Time types are described in See cdtime Module..

Plotting data

Data read via the CDMS Python interface can be plotted using the vcs module. This module, part of the Climate Data Analysis Tool (CDAT) is documented in the VCS reference manual. The vcs module provides access to the functionality of the VCS visualization program.

To generate a plot:

Initialize a canvas with the vcs init routine.
Plot the data using the canvas plot routine.

For example:

>>> import cdms, vcs

>>> f = cdms.open('sample.nc')

>>> f['time'][:] # Print the time coordinates

[ 0., 6., 12., 18., 24., 30., 36., 42., 48., 54., 60., 66., 72., 78., 84., 90.,]

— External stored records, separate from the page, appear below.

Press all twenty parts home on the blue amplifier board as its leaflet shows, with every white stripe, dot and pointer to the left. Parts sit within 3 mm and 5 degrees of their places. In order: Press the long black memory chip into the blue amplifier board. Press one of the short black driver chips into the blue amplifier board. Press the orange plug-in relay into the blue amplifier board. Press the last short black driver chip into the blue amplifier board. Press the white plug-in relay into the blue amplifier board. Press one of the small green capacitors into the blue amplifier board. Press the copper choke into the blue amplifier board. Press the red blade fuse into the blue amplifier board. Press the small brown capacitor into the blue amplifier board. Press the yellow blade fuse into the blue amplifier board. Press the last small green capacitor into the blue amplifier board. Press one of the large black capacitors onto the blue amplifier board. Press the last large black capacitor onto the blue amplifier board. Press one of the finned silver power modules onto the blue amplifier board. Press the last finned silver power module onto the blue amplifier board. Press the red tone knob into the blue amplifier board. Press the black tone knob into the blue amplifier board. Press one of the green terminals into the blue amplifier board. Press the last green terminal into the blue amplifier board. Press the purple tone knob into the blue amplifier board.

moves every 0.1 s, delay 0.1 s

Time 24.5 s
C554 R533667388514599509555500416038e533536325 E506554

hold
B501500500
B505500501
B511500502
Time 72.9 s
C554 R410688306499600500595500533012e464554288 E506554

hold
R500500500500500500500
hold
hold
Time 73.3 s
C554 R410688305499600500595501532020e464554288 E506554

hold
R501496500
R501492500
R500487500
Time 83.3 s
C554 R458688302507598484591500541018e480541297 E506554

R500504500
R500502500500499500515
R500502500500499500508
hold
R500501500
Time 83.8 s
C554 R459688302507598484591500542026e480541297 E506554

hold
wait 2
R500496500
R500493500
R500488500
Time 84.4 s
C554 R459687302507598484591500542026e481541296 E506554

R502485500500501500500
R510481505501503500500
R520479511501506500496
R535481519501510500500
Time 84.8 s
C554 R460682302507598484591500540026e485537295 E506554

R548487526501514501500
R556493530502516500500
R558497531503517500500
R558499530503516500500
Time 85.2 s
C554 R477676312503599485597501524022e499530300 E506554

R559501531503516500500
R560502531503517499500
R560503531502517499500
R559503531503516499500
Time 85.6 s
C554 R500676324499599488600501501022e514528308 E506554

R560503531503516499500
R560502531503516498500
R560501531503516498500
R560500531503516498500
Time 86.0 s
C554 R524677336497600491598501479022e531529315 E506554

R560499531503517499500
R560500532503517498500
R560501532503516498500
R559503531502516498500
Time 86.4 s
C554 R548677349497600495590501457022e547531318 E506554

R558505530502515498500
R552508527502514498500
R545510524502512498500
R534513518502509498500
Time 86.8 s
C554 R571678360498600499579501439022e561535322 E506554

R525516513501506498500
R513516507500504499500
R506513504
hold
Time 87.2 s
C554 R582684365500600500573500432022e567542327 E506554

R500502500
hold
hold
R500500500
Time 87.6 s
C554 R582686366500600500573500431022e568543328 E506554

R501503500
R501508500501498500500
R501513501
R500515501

>>> precip = f('prc', time=24.0) # Read precip data

>>> precip.shape

(1, 32, 64)

>>> w = vcs.init() # Initialize a canvas

'Template' is currently set to P_default.

Graphics method 'Boxfill' is currently set to Gfb_default.

>>> w.plot(precip) # Generate a plot

(generates a boxfill plot)

By default a boxfill plot of the lat-lon slice is produced. Since variable precip includes information on time, latitude, and longitude, the continental outlines and time information are also plotted.

The plot routine has a number of options for producing different types of plots, such as isofill and x-y plots. See See Plotting CDMS data in Python. for details.